ジ オ パ ー ク

下仁田町 下山 光一

小学生の時、群馬の民話か何かの本で、『稲含山の神様と榛名山の神様が喧嘩をし、榛名山の神様が投げた土が現在の稲含山の麓の山になっている』という話(詳細は違っているかもしれませんが、こんなニュアンス)を訳も分からず読み、中学の地理の時間、先生が、「中学校の前の山は『根なし山』って言って、もとからそこにあったとは思えない、世界でも珍しい構造の山なんだ」という説明を聞いて、あの話はこの事だったのか、と思ったのが、『下仁田ジオパーク』に触れた最初の記憶かと思います。
 時は流れて20数年。
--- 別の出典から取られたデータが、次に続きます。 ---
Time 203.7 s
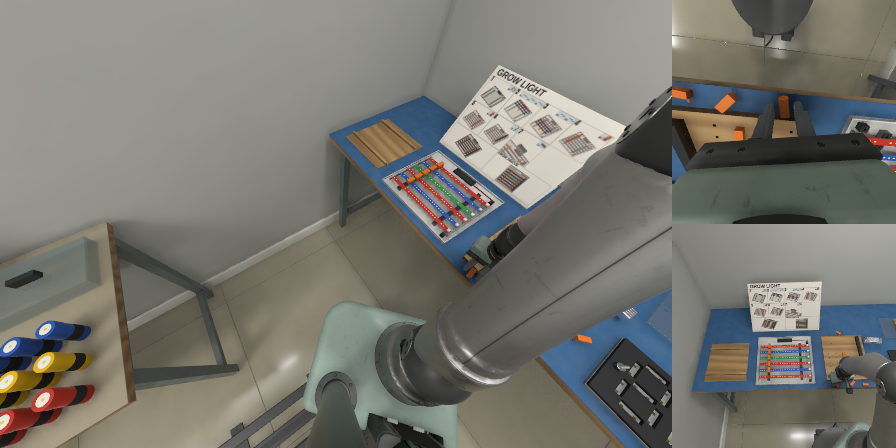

日本ジオパーク認定を得て、更には世界ジオパーク認定を目指すという事で、下仁田は地質学的にすごい場所であるという事を再認識することになりました。
 我が町下仁田は、現在『世界遺産』と『世界ジオパーク』の2つの世界を冠する事業登録・認定に向かって着々と突き進んでいます。
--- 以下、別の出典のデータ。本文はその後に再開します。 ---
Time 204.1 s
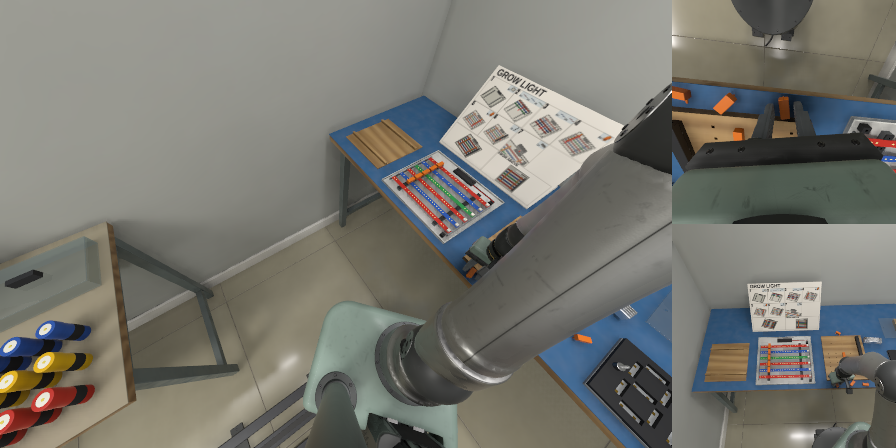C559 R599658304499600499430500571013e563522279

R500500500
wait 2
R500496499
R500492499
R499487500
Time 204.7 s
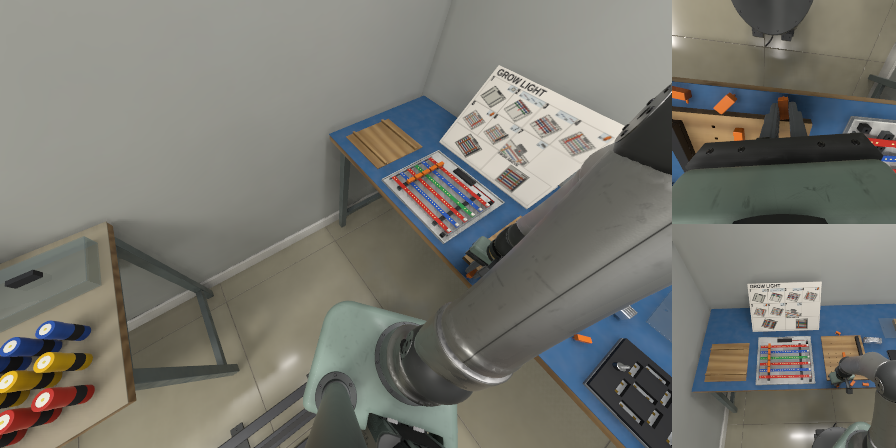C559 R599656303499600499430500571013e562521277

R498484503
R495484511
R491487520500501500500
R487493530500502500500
 皆さんご存知のユネスコ世界遺産登録候補「富岡製糸場と絹産業遺産群」のうち、下仁田には、絹産業発展に大きな役割を果たした、下仁田ジオパーク構成群の一つでもある「荒船風穴」が存在しています。荒船風穴は富士の風穴みたいに人が潜って中を見られるようなものではなく、3つある蚕種の貯蔵施設跡の事を指しており、下仁田でも神津牧場の下という高所にあるわけですが、外気温が30度くらいあっても、石積みの隙間から1.6度とエアコン真っ青の冷気が吹き出すので、施設内部に長時間いると体が冷え切ってしまいます。真夏に訪れれば、より一層この自然現象を体感できると思います。
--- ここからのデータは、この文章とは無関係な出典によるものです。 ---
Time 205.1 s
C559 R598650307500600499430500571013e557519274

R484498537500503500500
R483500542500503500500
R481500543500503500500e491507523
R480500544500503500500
 同じジオパークである昭和新山や、ヒスイで有名な糸魚川に比べると下仁田ジオパークは見た目が地味に思えますが、ダイナミックなものだけが、素晴らしいわけではありません。人と同じで、地味な中にも誇れるものがあるのです。
 皆さんも、是非下仁田に訪れ、地味ながらも地質の不思議を感じられるジオパークを鑑賞してみてください。